Making Nuclear Energy Affordable and Accessible

1859_Jan-Feb-2016_NuScale-Oregon_Andrew-Palmer

interview by Emily Grosvenor | photo by Andrew Painter


When Dr. José Reyes explains nuclear technology to people, he likes to bring out a tiny slate black model of a uranium pellet, about the size of a pencil eraser. “In terms of uranium, this pellet has the equivalent energy of a ton of coal and produces no carbon,” Reyes said in his office at NuScale headquarters in Corvallis. In 2007, Dr. José Reyes co-founded NuScale Power based on a design he made for a small, passively-cooled, modularly designed nuclear reactor. The company is currently in the pre-application phase with the Nuclear Regulatory Commission to bring its modular system to market.

What problem did you set out to solve in designing this technology?

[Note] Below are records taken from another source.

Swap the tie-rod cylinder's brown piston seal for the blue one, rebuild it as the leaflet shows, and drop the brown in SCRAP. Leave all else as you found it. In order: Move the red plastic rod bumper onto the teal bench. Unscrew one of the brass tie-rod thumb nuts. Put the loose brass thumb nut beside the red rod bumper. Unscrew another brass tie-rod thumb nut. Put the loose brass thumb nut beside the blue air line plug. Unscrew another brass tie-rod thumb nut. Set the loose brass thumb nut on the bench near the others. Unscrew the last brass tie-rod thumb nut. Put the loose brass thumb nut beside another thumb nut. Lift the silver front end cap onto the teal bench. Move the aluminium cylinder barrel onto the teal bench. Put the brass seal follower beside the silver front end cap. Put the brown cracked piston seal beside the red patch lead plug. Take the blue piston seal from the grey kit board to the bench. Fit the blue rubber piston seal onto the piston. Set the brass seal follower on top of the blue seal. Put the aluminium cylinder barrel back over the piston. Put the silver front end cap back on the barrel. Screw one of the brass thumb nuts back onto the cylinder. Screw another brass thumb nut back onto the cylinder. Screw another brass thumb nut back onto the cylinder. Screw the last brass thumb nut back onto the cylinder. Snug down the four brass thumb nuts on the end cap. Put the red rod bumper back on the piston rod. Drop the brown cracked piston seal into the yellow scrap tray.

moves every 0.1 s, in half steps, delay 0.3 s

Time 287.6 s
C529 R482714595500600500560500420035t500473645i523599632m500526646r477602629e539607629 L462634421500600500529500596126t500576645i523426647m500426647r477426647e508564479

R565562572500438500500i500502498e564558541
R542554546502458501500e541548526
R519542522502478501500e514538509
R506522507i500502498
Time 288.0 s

I was a professor of nuclear technology at Oregon State and got a grant to design a small-scale nuclear reactor in 2000. By 2003, we had the concept and had built a one-third-scale prototype and had completed feasibility studies. In 2004, I went to work for the United Nations, where I talked to a lot of people about the technology. There are still three-billion people in the world without electricity. I came back to the States in 2005 with the understanding that there was a global need for this.

How is your model different from previous approaches to nuclear technology?

In our factory, we can build the reactor and the container. We ship our modules in three pieces, allowing us to build these in the factory and ship or manufacture them as needed. Each one produces the equivalent energy to power about 50,000 homes. We manufacture these and install them ourselves. One benefit is cost. Because we went small, we can get all of our forgings from one of nine companies in the United States. That creates competition and reduces the cost. You get economies of scale with each new module you build. Factory-built also gives you quality control. Our smaller containment vessels can handle ten times the pressure as the old plants. Because you’re doing it in parallel, it cuts construction time in half. We can do a smaller modular plant for just under $3 billion for a 600-megawatt plant.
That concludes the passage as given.